The concern is that if you start tightening the requirements, and you start adding too many administrative complexities, like work requirements, people churn off of Medicaid, and now they’re uncompensated care. So the worst scenario is that a person no longer has Medicaid, and now we’re still paying for it anyway, because now they’re showing up more sick and in settings where states end up having to – as our state has the health safety net – to cover that care through that mechanism, which is already underfunded and in financial distress. 

Now you’re driving more people to episodic and emergency care, which is not what we want to do as a system. And work requirements, it won’t increase employment, it’ll just decrease coverage.  

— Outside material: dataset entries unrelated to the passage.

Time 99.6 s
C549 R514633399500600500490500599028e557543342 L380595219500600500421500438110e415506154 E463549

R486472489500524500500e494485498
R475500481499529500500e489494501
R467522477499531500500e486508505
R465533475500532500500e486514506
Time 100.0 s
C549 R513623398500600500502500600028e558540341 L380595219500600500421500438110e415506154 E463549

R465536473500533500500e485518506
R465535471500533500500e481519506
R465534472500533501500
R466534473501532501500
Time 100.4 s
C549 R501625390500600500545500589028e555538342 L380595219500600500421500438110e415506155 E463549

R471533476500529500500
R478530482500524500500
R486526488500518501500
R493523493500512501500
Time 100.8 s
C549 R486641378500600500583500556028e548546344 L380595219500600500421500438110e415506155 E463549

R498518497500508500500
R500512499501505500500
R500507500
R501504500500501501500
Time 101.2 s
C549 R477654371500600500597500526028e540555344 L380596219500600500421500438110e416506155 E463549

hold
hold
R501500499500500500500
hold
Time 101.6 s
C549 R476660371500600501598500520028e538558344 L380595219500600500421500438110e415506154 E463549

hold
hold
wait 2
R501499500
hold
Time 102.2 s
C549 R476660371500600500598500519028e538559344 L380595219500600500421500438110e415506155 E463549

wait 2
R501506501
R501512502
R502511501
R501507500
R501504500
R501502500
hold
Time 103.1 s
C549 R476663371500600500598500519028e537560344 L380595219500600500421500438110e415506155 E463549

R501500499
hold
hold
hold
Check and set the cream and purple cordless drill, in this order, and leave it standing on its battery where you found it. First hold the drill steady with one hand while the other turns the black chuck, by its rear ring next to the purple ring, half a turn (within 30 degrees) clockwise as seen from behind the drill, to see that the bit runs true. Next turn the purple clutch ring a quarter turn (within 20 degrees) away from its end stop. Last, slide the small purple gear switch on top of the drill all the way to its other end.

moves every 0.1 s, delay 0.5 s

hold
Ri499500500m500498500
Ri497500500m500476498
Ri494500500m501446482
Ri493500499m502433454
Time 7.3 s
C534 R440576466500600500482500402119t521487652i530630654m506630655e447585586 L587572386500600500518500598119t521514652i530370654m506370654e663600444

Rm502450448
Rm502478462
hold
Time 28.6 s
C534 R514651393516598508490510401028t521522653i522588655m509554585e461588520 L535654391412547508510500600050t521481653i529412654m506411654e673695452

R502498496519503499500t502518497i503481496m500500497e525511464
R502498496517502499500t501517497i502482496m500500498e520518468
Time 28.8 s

CWB: What would the federal cuts mean for Massachusetts if they go through? 

CURRY: It would be unsustainable without the federal partnership, the federal funds. So, you cut programs, right? You might cut benefits, right? Oral health under Medicaid is an optional program, optional coverage. And states like Massachusetts could choose to not cover oral health, which means that that’s an implication for health centers [which also provide dental care], because now our patients couldn’t go and get coverage or care, then have their insurance provide the health center with reimbursement for their oral health.